As an example, many months ago I modified our spectre v1 example in a local copy to instead never use (or, well, rely on the use of) an out-of-range index, not even speculatively. Instead I wanted to execute a speculative bypass of the condition below, the "short string optimization":

class MyShortStringOptimization {
  size_t size_;
  union Data {char* p; char s[sizeof(p)];};
  Data data_;

 public:
  size_t size() const { return size_; }
  const char& operator[](size_t n) const {
    if (size_ >= sizeof(data_.s)) {
      // is this so big we need to store in the heap instead?
      return data_.p[n];
    }
    return data_.s[n];
  }
};

It worked perfectly, and was prevented perfectly by SLH!

In this example, we can train the branch predictor to think that the string is short, and then pass it a string (and index) that is larger than sizeof(s), and get a speculative buffer overflow. This is true even if the index is always within bounds. This shows that from a certain point of view, it doesn't matter what the condition is, what matters is that the address is user-controlled so that they can manipulate it to point to the secret that they want to extract -- and they can do this without ever doing a bounds check bypass. SLH works on that generalized basis, and it's that generalized problem that we are interested in addressing.

But these branch predictors might need different kinds of mitigations.

This is a good point. I hope we do that as little as possible, though.

Even though indirect and direct branches are different on the CPU, they are not different in the C++ programming language (or any other high level programming language). Any if statement can become an indirect branch, and any virtual function call can become a direct branch -- not just the direct/indirect branches that we expect, respectively. As a result, we likely don't want to have separate mitigations for the two cases, even if we do need separate test cases. (Which are necessarily flawed for the same reason, in some way we might need to fix.)

For what it's worth, I think that the original naming scheme had a not-unreasonable basis, and mapped cleanly to our intent. The new naming scheme doesn't completely capture the right conceptual boundaries, and also is a lot of opaque letters. Also, it will be hecking merge conflicts. So I am -1 on renaming the file unless we have a really solid name everyone can agree is perfect.

The README change I am more sympathetic to, but I think we need a dedicated index rather than putting it in the README. There's too many overlapping names and this would get big, fast.

dgruss commented 4 years ago

I'm aware that SLH works on more than just direct branches (depending on the specific case). But a systematization of attacks should not be tailored to a specific defense, right? Otherwise we could tailor a systematization also to retpoline and it might not look more useful then either.
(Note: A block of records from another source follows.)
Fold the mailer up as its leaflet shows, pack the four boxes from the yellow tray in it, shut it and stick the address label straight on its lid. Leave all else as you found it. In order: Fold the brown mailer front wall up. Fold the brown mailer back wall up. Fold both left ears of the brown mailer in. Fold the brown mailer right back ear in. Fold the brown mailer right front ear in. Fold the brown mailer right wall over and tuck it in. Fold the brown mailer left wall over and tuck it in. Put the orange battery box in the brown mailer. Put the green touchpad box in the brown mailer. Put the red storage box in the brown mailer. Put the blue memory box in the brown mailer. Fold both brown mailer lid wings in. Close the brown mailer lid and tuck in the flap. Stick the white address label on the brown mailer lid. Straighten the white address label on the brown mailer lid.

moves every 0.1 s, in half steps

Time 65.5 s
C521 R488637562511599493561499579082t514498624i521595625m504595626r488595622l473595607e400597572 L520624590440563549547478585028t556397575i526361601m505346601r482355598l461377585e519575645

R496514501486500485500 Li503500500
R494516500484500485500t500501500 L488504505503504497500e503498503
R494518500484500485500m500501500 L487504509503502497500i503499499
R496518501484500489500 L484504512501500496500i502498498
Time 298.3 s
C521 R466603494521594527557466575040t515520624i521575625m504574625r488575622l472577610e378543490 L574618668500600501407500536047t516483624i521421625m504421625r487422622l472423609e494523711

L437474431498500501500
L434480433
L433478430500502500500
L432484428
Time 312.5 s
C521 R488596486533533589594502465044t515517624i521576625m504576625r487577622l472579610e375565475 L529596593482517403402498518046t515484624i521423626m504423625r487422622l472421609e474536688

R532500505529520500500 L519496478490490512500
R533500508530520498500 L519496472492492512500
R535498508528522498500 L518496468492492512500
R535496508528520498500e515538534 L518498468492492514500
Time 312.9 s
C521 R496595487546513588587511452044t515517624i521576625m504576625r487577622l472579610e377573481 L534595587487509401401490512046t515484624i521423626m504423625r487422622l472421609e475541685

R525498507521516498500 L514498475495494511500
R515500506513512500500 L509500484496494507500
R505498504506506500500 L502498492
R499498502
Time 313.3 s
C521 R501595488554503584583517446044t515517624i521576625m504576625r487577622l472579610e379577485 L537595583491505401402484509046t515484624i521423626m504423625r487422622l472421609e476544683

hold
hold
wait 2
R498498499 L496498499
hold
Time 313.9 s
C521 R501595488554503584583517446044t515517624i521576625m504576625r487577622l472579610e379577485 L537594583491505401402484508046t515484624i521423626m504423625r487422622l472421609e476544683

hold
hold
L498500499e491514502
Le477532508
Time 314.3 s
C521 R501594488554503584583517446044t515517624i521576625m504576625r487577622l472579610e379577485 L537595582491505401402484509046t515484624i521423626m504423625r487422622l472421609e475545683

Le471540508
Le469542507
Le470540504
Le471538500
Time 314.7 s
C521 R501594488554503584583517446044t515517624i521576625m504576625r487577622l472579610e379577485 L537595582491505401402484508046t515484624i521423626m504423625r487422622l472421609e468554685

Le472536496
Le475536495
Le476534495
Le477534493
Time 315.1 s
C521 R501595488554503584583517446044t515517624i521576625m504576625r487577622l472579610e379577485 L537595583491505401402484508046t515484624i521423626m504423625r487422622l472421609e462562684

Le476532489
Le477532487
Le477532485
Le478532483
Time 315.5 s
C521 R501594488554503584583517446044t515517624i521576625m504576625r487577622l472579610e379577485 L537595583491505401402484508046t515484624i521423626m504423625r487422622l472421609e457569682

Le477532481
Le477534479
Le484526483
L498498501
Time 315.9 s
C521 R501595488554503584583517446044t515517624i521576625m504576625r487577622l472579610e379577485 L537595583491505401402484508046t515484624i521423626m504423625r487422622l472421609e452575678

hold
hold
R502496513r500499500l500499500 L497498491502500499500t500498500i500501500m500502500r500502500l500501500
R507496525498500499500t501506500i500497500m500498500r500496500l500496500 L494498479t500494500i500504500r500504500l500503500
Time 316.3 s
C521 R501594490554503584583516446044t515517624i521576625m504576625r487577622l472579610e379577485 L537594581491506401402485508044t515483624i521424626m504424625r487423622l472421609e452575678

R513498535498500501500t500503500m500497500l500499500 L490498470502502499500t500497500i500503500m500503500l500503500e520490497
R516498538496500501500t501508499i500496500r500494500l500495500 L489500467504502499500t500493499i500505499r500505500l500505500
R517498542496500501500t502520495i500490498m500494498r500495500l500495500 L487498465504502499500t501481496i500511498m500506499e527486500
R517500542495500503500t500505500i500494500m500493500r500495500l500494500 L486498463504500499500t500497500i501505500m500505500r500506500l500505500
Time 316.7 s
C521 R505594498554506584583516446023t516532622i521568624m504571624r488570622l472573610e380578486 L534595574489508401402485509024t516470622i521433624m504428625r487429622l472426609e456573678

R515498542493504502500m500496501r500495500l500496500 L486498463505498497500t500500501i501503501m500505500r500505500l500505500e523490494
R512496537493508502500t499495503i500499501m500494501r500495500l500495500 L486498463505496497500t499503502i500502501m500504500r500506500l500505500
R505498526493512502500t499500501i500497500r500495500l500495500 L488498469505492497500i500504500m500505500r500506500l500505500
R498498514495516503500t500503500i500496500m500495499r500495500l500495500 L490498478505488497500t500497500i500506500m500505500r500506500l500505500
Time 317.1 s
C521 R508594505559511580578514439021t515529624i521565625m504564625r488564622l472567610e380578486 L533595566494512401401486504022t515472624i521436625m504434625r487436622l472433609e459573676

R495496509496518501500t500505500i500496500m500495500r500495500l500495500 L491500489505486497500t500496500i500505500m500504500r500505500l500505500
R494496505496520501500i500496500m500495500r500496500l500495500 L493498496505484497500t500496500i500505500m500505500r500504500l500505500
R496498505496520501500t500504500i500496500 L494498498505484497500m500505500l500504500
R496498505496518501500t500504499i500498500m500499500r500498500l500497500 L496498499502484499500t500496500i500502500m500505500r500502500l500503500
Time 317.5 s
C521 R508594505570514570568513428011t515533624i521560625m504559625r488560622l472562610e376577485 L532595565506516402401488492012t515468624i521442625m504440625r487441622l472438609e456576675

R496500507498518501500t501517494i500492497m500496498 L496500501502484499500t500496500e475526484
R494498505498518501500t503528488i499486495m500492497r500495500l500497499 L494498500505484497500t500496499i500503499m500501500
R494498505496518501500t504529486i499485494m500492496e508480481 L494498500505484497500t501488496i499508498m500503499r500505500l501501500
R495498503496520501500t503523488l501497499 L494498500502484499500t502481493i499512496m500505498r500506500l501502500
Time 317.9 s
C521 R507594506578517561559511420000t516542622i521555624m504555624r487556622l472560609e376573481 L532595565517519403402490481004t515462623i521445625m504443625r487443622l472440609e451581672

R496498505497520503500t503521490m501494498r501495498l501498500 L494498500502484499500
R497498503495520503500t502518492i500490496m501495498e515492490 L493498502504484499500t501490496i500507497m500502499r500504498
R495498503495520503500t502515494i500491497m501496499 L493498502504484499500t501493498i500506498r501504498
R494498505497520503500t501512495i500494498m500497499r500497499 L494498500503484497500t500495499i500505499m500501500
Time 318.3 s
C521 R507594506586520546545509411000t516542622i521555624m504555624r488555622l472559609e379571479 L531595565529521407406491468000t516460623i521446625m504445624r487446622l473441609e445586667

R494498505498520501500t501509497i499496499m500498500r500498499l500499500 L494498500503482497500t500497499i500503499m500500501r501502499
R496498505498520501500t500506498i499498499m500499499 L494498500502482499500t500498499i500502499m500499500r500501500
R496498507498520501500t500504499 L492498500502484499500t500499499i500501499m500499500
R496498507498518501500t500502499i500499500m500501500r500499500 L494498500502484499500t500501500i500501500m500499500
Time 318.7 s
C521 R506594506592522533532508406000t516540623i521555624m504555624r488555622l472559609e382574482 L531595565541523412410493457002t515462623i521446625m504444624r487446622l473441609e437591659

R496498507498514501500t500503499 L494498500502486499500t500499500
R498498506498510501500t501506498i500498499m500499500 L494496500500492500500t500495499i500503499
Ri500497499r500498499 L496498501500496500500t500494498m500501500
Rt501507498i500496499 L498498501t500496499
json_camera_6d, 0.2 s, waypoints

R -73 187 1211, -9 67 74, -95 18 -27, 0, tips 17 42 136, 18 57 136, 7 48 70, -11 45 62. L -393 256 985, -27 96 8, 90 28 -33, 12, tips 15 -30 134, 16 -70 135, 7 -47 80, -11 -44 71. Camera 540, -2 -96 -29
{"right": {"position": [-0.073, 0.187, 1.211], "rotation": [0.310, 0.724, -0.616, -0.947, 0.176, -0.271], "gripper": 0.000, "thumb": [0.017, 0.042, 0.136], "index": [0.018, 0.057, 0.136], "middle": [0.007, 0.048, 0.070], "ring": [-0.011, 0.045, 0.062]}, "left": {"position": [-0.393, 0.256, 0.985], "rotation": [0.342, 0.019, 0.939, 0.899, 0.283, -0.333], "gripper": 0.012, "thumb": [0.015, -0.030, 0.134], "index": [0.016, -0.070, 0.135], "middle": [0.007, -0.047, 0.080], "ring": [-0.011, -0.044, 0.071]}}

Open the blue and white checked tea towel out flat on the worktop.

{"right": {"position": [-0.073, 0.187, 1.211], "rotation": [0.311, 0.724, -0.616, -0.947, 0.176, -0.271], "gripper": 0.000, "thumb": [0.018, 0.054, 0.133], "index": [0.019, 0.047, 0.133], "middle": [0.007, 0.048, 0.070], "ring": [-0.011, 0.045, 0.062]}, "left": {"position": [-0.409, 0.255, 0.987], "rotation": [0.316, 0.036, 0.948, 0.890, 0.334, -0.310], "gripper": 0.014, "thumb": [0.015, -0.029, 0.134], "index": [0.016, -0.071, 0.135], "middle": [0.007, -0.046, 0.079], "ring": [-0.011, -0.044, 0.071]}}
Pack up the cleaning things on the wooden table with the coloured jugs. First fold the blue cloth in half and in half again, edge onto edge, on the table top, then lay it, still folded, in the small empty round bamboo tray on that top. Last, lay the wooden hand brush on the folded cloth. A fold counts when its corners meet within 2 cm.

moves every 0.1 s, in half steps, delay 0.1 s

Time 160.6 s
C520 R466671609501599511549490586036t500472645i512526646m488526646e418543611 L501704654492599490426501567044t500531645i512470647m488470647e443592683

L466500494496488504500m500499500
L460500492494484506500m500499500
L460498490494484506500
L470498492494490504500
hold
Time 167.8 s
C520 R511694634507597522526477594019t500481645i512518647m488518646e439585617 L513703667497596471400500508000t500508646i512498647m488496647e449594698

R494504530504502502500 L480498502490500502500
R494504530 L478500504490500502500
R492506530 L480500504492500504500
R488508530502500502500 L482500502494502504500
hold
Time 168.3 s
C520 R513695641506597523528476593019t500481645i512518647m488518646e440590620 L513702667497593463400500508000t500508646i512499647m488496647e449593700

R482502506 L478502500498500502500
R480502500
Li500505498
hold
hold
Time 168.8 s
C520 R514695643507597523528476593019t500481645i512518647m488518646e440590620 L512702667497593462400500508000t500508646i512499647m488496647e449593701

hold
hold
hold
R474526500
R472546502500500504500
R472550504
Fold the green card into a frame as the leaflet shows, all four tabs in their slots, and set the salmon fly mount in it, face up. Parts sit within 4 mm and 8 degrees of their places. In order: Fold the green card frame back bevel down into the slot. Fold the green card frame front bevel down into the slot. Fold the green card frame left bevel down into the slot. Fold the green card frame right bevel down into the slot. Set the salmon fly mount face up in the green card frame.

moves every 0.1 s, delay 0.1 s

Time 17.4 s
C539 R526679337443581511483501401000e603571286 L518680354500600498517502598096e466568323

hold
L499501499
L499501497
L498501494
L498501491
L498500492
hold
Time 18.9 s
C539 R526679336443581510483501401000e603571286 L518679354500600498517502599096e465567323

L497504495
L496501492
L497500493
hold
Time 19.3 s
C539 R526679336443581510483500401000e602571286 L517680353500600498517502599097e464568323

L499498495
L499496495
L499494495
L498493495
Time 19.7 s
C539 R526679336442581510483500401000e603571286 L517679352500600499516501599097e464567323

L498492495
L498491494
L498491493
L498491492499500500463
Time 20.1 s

I agree that it doesn't make sense to group it by the bounds check bypass, but that's also not what we propose. But I would argue that it would be difficult to find a proper definition for Spectre v1 and Spectre v2 that captures all the things you want to mitigate under the umbrella term Spectre v1 and Spectre v2 respectively.

The same vulnerability/mitigations will work whenever a memory address can be made to point to a secret by mistraining the direct branch predictor. There are direct-branch Spectre gadgets that can be exploited that don't fulfill that property. For instance, leaking data from registers. Leaking data from a static memory address that cannot be influenced by the attacker.

And I agree, branches are not always directly exposed to the programming language. But the systematization of attacks should not be based on programming languages as that would mean that we need different systematization for every programming language!? The systematization on predictor and mistraining location is better as it is oblivious to the programming language and specific attack examples.